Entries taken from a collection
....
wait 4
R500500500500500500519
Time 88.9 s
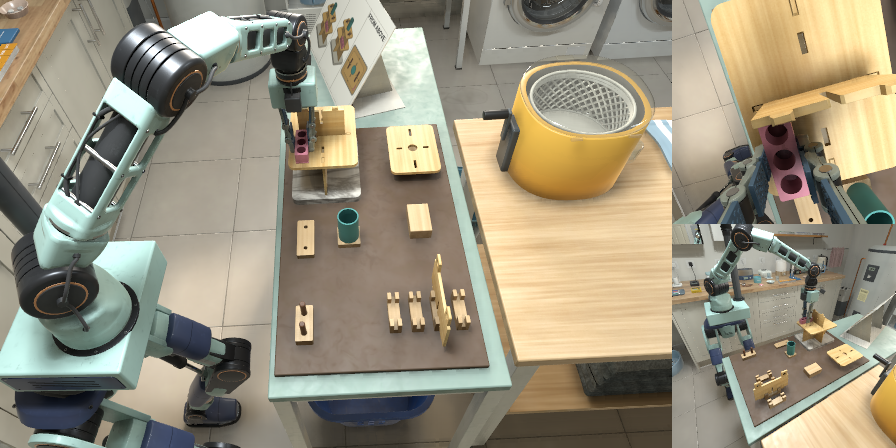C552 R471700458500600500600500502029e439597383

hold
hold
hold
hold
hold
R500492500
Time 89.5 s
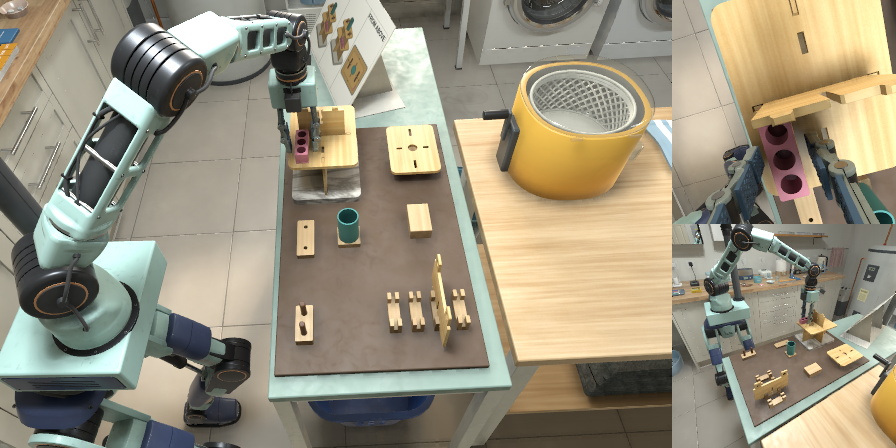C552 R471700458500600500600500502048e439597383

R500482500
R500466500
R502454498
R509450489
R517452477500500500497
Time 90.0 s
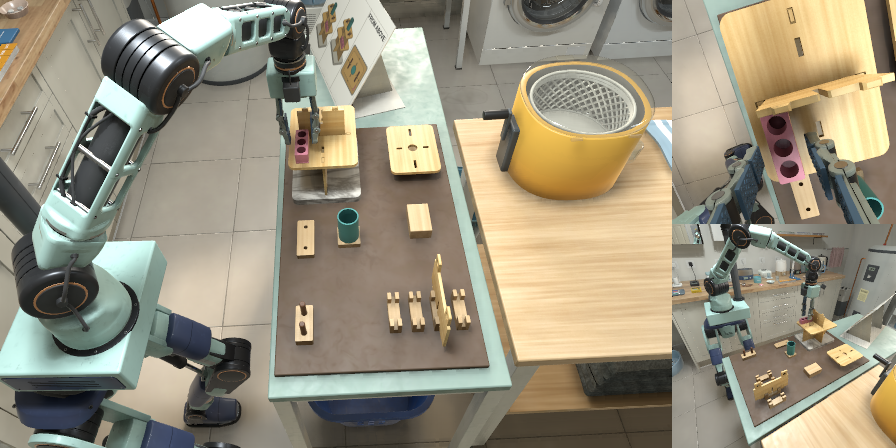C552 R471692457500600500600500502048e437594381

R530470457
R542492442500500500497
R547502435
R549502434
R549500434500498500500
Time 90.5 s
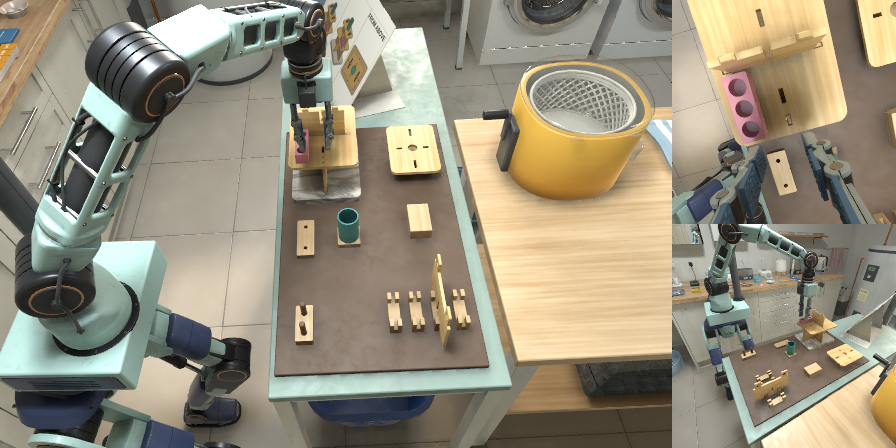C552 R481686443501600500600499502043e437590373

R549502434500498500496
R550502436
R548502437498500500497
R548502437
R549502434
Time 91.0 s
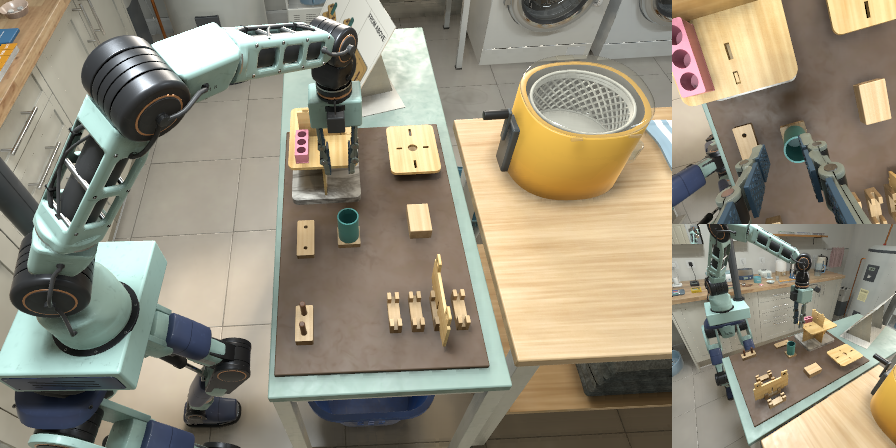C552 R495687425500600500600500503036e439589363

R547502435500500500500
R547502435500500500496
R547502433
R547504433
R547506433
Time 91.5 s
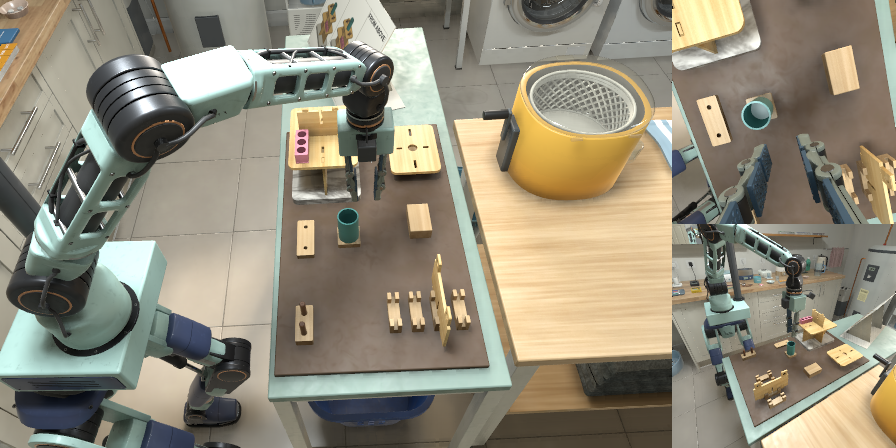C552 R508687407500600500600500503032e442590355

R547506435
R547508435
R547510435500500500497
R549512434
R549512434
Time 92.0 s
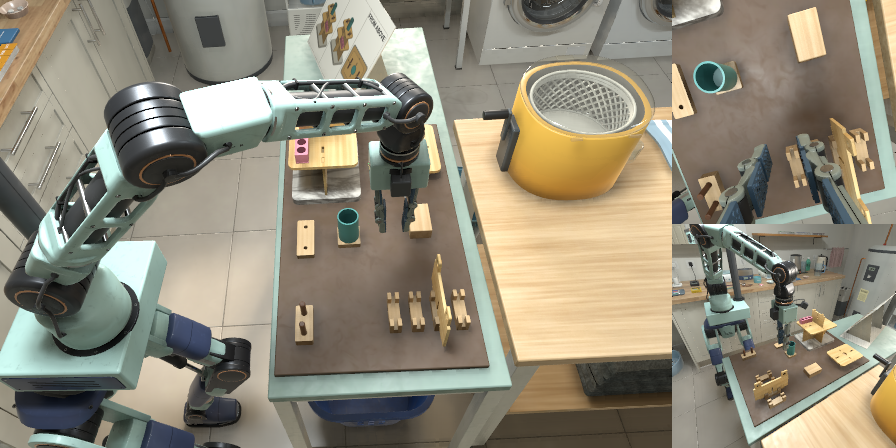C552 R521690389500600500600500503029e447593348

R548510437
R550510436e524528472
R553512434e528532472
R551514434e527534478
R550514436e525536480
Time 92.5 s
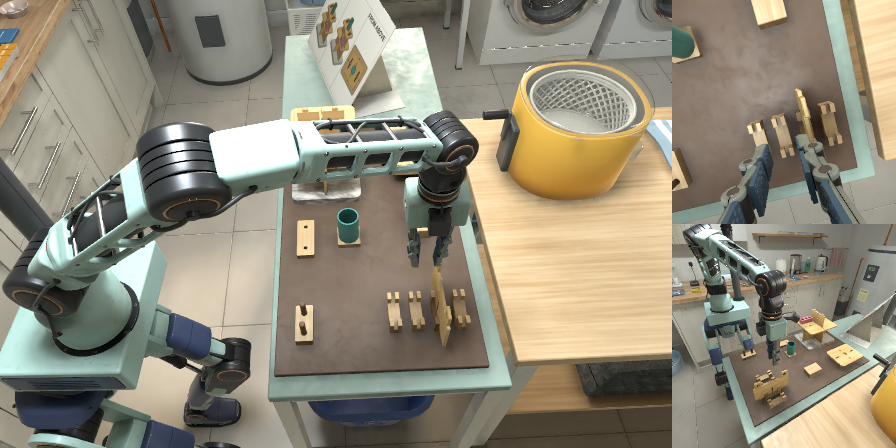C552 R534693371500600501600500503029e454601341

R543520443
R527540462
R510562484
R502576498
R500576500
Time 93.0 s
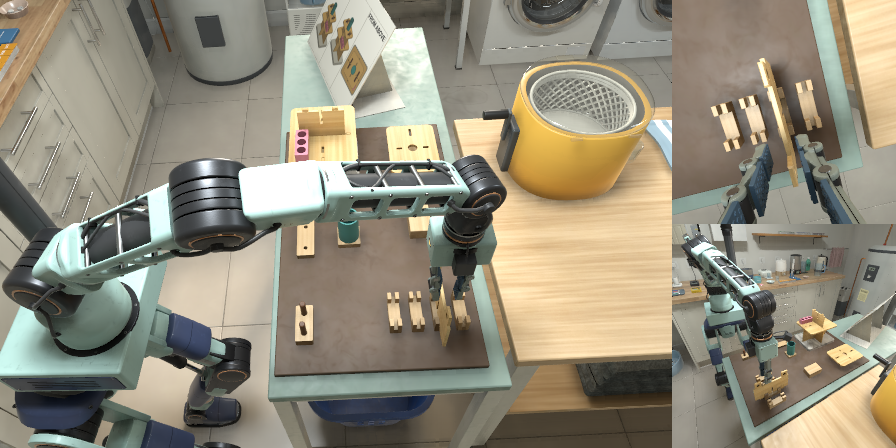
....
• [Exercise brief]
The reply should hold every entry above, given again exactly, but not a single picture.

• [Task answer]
wait 4
R500500500500500500519
Time 88.9 s
C552 R471700458500600500600500502029e439597383

hold
hold
hold
hold
hold
R500492500
Time 89.5 s
C552 R471700458500600500600500502048e439597383

R500482500
R500466500
R502454498
R509450489
R517452477500500500497
Time 90.0 s
C552 R471692457500600500600500502048e437594381

R530470457
R542492442500500500497
R547502435
R549502434
R549500434500498500500
Time 90.5 s
C552 R481686443501600500600499502043e437590373

R549502434500498500496
R550502436
R548502437498500500497
R548502437
R549502434
Time 91.0 s
C552 R495687425500600500600500503036e439589363

R547502435500500500500
R547502435500500500496
R547502433
R547504433
R547506433
Time 91.5 s
C552 R508687407500600500600500503032e442590355

R547506435
R547508435
R547510435500500500497
R549512434
R549512434
Time 92.0 s
C552 R521690389500600500600500503029e447593348

R548510437
R550510436e524528472
R553512434e528532472
R551514434e527534478
R550514436e525536480
Time 92.5 s
C552 R534693371500600501600500503029e454601341

R543520443
R527540462
R510562484
R502576498
R500576500
Time 93.0 s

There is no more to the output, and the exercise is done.